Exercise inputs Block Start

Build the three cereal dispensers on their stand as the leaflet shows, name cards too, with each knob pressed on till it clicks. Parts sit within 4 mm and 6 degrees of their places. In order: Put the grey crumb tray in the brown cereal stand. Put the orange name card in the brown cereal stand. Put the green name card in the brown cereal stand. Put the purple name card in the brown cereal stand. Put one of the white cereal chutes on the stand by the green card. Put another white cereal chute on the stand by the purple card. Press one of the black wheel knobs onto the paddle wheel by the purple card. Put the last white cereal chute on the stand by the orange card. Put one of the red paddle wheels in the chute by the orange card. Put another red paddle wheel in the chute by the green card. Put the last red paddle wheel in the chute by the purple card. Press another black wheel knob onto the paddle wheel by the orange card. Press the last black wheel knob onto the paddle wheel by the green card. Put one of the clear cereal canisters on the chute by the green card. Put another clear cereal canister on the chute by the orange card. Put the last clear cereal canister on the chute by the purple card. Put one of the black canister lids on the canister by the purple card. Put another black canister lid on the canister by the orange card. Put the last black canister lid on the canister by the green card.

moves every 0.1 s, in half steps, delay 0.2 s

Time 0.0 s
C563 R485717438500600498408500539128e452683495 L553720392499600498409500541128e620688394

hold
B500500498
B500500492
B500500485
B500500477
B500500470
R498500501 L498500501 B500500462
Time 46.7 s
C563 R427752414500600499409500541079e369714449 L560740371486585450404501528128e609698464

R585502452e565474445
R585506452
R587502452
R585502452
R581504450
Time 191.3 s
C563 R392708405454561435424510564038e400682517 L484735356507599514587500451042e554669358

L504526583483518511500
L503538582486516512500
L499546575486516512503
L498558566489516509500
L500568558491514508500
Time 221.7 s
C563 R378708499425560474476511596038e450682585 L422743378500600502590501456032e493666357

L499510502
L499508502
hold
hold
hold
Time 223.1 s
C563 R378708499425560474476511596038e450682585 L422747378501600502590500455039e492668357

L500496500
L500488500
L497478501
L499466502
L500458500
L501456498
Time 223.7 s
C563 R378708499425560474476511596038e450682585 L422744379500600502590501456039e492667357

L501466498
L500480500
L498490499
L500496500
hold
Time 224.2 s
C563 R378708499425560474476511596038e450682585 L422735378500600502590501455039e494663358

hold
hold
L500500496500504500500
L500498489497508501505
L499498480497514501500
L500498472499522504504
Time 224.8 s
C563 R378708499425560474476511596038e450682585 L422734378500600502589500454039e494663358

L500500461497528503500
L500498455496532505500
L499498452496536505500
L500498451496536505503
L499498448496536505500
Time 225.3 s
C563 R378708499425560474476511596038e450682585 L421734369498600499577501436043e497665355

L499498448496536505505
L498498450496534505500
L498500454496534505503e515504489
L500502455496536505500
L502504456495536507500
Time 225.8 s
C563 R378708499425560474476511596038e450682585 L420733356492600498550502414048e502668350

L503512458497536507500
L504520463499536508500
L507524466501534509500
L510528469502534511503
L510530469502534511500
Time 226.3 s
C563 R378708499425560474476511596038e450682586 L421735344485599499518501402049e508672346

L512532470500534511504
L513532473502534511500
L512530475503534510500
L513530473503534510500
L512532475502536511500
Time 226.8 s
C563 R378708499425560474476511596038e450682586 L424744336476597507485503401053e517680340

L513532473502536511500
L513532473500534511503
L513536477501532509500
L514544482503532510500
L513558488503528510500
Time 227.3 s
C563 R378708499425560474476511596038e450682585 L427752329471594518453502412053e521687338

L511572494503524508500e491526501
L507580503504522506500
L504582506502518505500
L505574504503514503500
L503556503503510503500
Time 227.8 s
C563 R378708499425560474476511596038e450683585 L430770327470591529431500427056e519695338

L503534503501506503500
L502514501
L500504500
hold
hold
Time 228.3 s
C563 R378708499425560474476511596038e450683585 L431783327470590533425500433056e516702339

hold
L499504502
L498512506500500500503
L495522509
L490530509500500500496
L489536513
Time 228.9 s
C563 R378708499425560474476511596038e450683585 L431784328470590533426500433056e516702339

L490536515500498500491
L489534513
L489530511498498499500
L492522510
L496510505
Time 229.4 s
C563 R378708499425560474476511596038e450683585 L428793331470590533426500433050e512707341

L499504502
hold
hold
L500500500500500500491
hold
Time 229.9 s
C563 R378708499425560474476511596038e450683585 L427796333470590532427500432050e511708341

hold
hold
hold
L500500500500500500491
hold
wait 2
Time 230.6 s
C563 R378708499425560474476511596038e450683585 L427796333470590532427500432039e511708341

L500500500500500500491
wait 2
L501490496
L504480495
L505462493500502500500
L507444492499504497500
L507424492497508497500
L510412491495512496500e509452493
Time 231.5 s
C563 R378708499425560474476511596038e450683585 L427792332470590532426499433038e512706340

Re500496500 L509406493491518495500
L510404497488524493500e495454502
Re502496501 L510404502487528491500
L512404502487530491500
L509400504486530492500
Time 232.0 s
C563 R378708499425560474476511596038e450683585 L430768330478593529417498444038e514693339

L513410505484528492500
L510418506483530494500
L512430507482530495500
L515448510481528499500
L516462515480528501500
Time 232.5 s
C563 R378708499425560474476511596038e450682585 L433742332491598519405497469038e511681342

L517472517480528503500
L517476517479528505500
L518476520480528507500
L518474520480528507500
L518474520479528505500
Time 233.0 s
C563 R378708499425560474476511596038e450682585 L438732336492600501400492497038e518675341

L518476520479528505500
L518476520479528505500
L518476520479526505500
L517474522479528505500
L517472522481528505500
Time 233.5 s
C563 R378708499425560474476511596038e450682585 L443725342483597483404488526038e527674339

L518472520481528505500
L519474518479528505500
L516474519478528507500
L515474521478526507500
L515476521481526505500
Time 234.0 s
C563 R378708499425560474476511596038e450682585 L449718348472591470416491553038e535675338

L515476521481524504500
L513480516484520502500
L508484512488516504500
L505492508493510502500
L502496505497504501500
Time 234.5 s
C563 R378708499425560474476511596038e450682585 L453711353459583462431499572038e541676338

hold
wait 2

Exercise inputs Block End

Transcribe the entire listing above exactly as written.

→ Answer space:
Build the three cereal dispensers on their stand as the leaflet shows, name cards too, with each knob pressed on till it clicks. Parts sit within 4 mm and 6 degrees of their places. In order: Put the grey crumb tray in the brown cereal stand. Put the orange name card in the brown cereal stand. Put the green name card in the brown cereal stand. Put the purple name card in the brown cereal stand. Put one of the white cereal chutes on the stand by the green card. Put another white cereal chute on the stand by the purple card. Press one of the black wheel knobs onto the paddle wheel by the purple card. Put the last white cereal chute on the stand by the orange card. Put one of the red paddle wheels in the chute by the orange card. Put another red paddle wheel in the chute by the green card. Put the last red paddle wheel in the chute by the purple card. Press another black wheel knob onto the paddle wheel by the orange card. Press the last black wheel knob onto the paddle wheel by the green card. Put one of the clear cereal canisters on the chute by the green card. Put another clear cereal canister on the chute by the orange card. Put the last clear cereal canister on the chute by the purple card. Put one of the black canister lids on the canister by the purple card. Put another black canister lid on the canister by the orange card. Put the last black canister lid on the canister by the green card.

moves every 0.1 s, in half steps, delay 0.2 s

Time 0.0 s
C563 R485717438500600498408500539128e452683495 L553720392499600498409500541128e620688394

hold
B500500498
B500500492
B500500485
B500500477
B500500470
R498500501 L498500501 B500500462
Time 46.7 s
C563 R427752414500600499409500541079e369714449 L560740371486585450404501528128e609698464

R585502452e565474445
R585506452
R587502452
R585502452
R581504450
Time 191.3 s
C563 R392708405454561435424510564038e400682517 L484735356507599514587500451042e554669358

L504526583483518511500
L503538582486516512500
L499546575486516512503
L498558566489516509500
L500568558491514508500
Time 221.7 s
C563 R378708499425560474476511596038e450682585 L422743378500600502590501456032e493666357

L499510502
L499508502
hold
hold
hold
Time 223.1 s
C563 R378708499425560474476511596038e450682585 L422747378501600502590500455039e492668357

L500496500
L500488500
L497478501
L499466502
L500458500
L501456498
Time 223.7 s
C563 R378708499425560474476511596038e450682585 L422744379500600502590501456039e492667357

L501466498
L500480500
L498490499
L500496500
hold
Time 224.2 s
C563 R378708499425560474476511596038e450682585 L422735378500600502590501455039e494663358

hold
hold
L500500496500504500500
L500498489497508501505
L499498480497514501500
L500498472499522504504
Time 224.8 s
C563 R378708499425560474476511596038e450682585 L422734378500600502589500454039e494663358

L500500461497528503500
L500498455496532505500
L499498452496536505500
L500498451496536505503
L499498448496536505500
Time 225.3 s
C563 R378708499425560474476511596038e450682585 L421734369498600499577501436043e497665355

L499498448496536505505
L498498450496534505500
L498500454496534505503e515504489
L500502455496536505500
L502504456495536507500
Time 225.8 s
C563 R378708499425560474476511596038e450682585 L420733356492600498550502414048e502668350

L503512458497536507500
L504520463499536508500
L507524466501534509500
L510528469502534511503
L510530469502534511500
Time 226.3 s
C563 R378708499425560474476511596038e450682586 L421735344485599499518501402049e508672346

L512532470500534511504
L513532473502534511500
L512530475503534510500
L513530473503534510500
L512532475502536511500
Time 226.8 s
C563 R378708499425560474476511596038e450682586 L424744336476597507485503401053e517680340

L513532473502536511500
L513532473500534511503
L513536477501532509500
L514544482503532510500
L513558488503528510500
Time 227.3 s
C563 R378708499425560474476511596038e450682585 L427752329471594518453502412053e521687338

L511572494503524508500e491526501
L507580503504522506500
L504582506502518505500
L505574504503514503500
L503556503503510503500
Time 227.8 s
C563 R378708499425560474476511596038e450683585 L430770327470591529431500427056e519695338

L503534503501506503500
L502514501
L500504500
hold
hold
Time 228.3 s
C563 R378708499425560474476511596038e450683585 L431783327470590533425500433056e516702339

hold
L499504502
L498512506500500500503
L495522509
L490530509500500500496
L489536513
Time 228.9 s
C563 R378708499425560474476511596038e450683585 L431784328470590533426500433056e516702339

L490536515500498500491
L489534513
L489530511498498499500
L492522510
L496510505
Time 229.4 s
C563 R378708499425560474476511596038e450683585 L428793331470590533426500433050e512707341

L499504502
hold
hold
L500500500500500500491
hold
Time 229.9 s
C563 R378708499425560474476511596038e450683585 L427796333470590532427500432050e511708341

hold
hold
hold
L500500500500500500491
hold
wait 2
Time 230.6 s
C563 R378708499425560474476511596038e450683585 L427796333470590532427500432039e511708341

L500500500500500500491
wait 2
L501490496
L504480495
L505462493500502500500
L507444492499504497500
L507424492497508497500
L510412491495512496500e509452493
Time 231.5 s
C563 R378708499425560474476511596038e450683585 L427792332470590532426499433038e512706340

Re500496500 L509406493491518495500
L510404497488524493500e495454502
Re502496501 L510404502487528491500
L512404502487530491500
L509400504486530492500
Time 232.0 s
C563 R378708499425560474476511596038e450683585 L430768330478593529417498444038e514693339

L513410505484528492500
L510418506483530494500
L512430507482530495500
L515448510481528499500
L516462515480528501500
Time 232.5 s
C563 R378708499425560474476511596038e450682585 L433742332491598519405497469038e511681342

L517472517480528503500
L517476517479528505500
L518476520480528507500
L518474520480528507500
L518474520479528505500
Time 233.0 s
C563 R378708499425560474476511596038e450682585 L438732336492600501400492497038e518675341

L518476520479528505500
L518476520479528505500
L518476520479526505500
L517474522479528505500
L517472522481528505500
Time 233.5 s
C563 R378708499425560474476511596038e450682585 L443725342483597483404488526038e527674339

L518472520481528505500
L519474518479528505500
L516474519478528507500
L515474521478526507500
L515476521481526505500
Time 234.0 s
C563 R378708499425560474476511596038e450682585 L449718348472591470416491553038e535675338

L515476521481524504500
L513480516484520502500
L508484512488516504500
L505492508493510502500
L502496505497504501500
Time 234.5 s
C563 R378708499425560474476511596038e450682585 L453711353459583462431499572038e541676338

hold
wait 2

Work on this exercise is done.